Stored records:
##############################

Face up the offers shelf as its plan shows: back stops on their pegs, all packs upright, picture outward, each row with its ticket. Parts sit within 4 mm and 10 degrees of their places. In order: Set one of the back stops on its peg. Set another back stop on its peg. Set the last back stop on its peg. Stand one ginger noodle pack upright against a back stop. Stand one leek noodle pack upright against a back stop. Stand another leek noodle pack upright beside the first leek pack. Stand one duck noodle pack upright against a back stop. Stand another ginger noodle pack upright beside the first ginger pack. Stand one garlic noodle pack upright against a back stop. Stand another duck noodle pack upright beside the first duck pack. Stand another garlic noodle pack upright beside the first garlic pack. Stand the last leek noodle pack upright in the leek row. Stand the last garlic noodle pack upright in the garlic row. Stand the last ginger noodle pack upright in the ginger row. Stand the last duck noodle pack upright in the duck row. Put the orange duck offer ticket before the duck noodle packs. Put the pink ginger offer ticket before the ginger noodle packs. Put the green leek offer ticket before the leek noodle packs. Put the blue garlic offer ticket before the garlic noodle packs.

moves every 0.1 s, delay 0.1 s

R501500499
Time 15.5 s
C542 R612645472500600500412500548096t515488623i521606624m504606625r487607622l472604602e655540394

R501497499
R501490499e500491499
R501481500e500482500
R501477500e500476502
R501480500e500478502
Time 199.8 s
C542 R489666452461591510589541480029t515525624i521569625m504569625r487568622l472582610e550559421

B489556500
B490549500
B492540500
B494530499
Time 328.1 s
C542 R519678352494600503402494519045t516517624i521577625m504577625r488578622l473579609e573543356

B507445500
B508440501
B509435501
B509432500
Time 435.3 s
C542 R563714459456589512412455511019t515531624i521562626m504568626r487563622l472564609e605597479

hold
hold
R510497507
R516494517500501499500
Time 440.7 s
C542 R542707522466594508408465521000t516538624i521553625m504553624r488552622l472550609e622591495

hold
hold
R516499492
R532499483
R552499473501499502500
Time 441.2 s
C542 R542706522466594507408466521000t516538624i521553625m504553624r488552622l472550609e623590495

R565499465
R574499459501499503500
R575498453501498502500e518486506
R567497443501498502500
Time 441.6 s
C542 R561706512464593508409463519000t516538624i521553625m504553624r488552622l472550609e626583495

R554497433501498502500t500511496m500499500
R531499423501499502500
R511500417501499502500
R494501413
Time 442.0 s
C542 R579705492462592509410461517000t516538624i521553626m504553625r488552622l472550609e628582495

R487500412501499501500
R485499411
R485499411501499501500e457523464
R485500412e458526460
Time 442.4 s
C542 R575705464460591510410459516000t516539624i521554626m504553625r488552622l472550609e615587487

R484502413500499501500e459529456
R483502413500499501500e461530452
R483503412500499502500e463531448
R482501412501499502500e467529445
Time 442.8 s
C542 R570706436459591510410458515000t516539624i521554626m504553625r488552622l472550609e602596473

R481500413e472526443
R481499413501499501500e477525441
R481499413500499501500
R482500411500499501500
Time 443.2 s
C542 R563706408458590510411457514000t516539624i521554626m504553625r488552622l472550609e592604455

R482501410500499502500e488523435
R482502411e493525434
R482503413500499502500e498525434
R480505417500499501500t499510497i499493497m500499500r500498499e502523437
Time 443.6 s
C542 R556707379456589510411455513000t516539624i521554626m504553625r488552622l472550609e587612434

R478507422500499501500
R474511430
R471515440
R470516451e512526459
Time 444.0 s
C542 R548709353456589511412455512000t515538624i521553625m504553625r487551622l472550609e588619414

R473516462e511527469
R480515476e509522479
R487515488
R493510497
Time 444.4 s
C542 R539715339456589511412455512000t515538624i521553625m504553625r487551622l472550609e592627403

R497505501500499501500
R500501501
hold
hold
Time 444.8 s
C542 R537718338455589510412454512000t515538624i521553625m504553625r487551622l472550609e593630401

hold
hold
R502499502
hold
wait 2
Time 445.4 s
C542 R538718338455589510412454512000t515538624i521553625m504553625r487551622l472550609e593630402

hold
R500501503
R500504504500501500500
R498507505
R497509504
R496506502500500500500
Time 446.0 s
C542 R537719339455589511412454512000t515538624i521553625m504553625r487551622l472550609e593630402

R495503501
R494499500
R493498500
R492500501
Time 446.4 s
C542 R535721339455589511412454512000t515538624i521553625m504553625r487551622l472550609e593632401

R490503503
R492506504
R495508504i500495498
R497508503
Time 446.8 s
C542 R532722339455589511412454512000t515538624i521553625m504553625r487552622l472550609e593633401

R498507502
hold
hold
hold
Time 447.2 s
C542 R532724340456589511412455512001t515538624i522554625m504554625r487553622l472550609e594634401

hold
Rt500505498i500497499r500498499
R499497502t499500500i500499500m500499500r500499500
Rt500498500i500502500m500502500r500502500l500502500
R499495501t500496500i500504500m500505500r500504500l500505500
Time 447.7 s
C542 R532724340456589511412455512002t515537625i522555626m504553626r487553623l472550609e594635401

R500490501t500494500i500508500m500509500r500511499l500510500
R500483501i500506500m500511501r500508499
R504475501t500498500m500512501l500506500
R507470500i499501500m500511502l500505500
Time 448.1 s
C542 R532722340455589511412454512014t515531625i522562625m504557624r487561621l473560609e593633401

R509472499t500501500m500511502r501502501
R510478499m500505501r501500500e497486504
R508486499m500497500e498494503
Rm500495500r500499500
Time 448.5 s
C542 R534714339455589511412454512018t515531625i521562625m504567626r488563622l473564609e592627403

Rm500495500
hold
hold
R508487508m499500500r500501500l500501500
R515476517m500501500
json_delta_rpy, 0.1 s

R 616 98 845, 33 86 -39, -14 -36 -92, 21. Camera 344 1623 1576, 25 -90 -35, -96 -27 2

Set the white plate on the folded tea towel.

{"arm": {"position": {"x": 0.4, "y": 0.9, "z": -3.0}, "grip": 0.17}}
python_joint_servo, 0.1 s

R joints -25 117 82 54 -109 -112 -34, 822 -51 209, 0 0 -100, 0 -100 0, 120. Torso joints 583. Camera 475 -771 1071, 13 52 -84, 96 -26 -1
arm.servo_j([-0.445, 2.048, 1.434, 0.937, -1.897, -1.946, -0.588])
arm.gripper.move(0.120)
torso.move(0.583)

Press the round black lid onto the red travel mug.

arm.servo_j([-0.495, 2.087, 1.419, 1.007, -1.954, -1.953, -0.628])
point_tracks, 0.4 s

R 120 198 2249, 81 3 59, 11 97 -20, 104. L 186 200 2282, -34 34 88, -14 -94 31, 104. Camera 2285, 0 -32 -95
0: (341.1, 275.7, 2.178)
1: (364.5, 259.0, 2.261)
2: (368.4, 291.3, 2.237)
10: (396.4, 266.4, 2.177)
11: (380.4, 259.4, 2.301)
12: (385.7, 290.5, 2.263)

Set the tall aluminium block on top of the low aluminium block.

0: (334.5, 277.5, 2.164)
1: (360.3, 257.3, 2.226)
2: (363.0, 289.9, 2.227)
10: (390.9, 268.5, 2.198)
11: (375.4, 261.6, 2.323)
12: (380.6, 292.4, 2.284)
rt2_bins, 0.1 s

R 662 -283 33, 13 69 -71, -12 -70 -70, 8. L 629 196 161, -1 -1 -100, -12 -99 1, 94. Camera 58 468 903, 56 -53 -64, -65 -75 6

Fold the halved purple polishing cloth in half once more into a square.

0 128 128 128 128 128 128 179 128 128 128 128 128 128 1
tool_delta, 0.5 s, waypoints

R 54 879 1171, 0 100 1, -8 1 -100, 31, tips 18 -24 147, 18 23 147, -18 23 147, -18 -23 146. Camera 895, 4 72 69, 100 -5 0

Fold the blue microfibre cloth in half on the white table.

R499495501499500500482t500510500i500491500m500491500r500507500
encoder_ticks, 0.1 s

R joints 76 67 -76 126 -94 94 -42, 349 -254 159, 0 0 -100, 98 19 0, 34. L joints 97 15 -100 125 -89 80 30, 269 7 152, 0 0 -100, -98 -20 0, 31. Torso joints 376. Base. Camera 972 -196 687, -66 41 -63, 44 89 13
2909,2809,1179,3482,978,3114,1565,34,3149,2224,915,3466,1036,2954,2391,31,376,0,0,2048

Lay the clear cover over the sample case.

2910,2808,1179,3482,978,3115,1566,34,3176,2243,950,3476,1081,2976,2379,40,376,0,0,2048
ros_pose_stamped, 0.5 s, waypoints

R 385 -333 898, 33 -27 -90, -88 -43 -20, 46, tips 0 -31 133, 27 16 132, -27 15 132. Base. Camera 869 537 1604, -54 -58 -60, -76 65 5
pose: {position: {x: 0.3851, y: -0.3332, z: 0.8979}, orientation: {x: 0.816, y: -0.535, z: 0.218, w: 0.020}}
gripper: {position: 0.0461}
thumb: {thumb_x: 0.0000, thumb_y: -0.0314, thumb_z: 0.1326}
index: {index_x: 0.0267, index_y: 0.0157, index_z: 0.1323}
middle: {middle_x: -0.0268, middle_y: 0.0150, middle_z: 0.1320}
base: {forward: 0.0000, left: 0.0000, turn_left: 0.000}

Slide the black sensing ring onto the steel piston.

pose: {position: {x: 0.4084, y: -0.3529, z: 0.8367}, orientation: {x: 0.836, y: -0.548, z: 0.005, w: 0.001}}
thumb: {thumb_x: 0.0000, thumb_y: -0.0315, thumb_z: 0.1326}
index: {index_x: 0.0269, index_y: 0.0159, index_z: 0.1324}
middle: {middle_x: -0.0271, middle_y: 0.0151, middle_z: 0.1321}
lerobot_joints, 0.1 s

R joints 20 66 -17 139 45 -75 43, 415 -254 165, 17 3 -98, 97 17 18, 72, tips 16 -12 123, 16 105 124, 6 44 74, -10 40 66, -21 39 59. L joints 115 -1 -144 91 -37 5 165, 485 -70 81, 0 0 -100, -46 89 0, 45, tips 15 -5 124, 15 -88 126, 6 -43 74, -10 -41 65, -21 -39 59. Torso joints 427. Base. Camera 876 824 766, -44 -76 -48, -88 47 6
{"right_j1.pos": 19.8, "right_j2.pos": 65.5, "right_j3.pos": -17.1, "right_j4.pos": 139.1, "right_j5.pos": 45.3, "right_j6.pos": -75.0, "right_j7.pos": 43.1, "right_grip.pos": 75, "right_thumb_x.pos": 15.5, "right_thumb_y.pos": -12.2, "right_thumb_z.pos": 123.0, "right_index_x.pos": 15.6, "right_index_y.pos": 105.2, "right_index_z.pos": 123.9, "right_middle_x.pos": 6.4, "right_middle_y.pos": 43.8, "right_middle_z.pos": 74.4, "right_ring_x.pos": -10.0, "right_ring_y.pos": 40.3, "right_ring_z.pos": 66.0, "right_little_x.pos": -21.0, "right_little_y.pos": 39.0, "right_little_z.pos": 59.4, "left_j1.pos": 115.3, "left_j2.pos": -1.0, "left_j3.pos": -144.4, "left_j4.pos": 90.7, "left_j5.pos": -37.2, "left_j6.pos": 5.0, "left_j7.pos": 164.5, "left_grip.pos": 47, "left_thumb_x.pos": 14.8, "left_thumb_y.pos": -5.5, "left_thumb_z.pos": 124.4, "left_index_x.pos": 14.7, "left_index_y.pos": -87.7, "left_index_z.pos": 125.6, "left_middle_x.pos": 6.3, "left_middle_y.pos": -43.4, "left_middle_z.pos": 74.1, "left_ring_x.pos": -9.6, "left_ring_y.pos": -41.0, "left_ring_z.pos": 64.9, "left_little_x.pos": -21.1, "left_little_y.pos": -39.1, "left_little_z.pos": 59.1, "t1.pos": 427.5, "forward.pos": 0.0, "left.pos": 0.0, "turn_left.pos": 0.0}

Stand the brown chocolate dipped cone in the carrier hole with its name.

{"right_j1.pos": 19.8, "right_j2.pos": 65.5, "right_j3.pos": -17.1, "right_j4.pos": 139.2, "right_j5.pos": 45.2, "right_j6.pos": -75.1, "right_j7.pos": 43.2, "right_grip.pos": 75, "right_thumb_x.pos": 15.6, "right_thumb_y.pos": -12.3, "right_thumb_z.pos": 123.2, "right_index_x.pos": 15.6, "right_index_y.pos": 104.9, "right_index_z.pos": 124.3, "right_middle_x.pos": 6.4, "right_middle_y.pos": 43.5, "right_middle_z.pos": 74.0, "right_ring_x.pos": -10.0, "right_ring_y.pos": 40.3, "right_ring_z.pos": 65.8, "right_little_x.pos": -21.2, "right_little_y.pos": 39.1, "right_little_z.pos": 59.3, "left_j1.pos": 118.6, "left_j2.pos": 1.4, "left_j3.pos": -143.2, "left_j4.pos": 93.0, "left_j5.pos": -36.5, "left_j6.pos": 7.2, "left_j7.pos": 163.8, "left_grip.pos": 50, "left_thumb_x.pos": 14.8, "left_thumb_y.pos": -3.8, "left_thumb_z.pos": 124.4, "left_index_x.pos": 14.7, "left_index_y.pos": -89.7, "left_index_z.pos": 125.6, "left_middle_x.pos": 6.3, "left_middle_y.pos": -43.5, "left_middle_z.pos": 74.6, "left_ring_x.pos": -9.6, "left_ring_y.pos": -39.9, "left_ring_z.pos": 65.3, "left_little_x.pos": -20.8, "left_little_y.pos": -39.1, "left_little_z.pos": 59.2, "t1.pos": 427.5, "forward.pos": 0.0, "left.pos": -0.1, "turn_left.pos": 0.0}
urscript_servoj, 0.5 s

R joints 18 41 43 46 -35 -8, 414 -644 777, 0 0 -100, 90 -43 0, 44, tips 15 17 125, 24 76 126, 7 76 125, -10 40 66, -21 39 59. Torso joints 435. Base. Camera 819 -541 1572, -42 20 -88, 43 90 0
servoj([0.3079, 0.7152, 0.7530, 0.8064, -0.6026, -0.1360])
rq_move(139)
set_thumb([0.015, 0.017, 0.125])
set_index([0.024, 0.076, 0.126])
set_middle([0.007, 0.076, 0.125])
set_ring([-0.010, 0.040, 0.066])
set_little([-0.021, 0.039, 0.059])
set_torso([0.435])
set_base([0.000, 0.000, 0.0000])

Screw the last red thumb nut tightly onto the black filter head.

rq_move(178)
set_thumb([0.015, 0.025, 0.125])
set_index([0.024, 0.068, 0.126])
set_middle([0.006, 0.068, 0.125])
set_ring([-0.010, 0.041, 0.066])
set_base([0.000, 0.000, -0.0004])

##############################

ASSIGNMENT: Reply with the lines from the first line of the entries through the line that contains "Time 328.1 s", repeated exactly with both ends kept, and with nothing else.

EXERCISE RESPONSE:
Face up the offers shelf as its plan shows: back stops on their pegs, all packs upright, picture outward, each row with its ticket. Parts sit within 4 mm and 10 degrees of their places. In order: Set one of the back stops on its peg. Set another back stop on its peg. Set the last back stop on its peg. Stand one ginger noodle pack upright against a back stop. Stand one leek noodle pack upright against a back stop. Stand another leek noodle pack upright beside the first leek pack. Stand one duck noodle pack upright against a back stop. Stand another ginger noodle pack upright beside the first ginger pack. Stand one garlic noodle pack upright against a back stop. Stand another duck noodle pack upright beside the first duck pack. Stand another garlic noodle pack upright beside the first garlic pack. Stand the last leek noodle pack upright in the leek row. Stand the last garlic noodle pack upright in the garlic row. Stand the last ginger noodle pack upright in the ginger row. Stand the last duck noodle pack upright in the duck row. Put the orange duck offer ticket before the duck noodle packs. Put the pink ginger offer ticket before the ginger noodle packs. Put the green leek offer ticket before the leek noodle packs. Put the blue garlic offer ticket before the garlic noodle packs.

moves every 0.1 s, delay 0.1 s

R501500499
Time 15.5 s
C542 R612645472500600500412500548096t515488623i521606624m504606625r487607622l472604602e655540394

R501497499
R501490499e500491499
R501481500e500482500
R501477500e500476502
R501480500e500478502
Time 199.8 s
C542 R489666452461591510589541480029t515525624i521569625m504569625r487568622l472582610e550559421

B489556500
B490549500
B492540500
B494530499
Time 328.1 s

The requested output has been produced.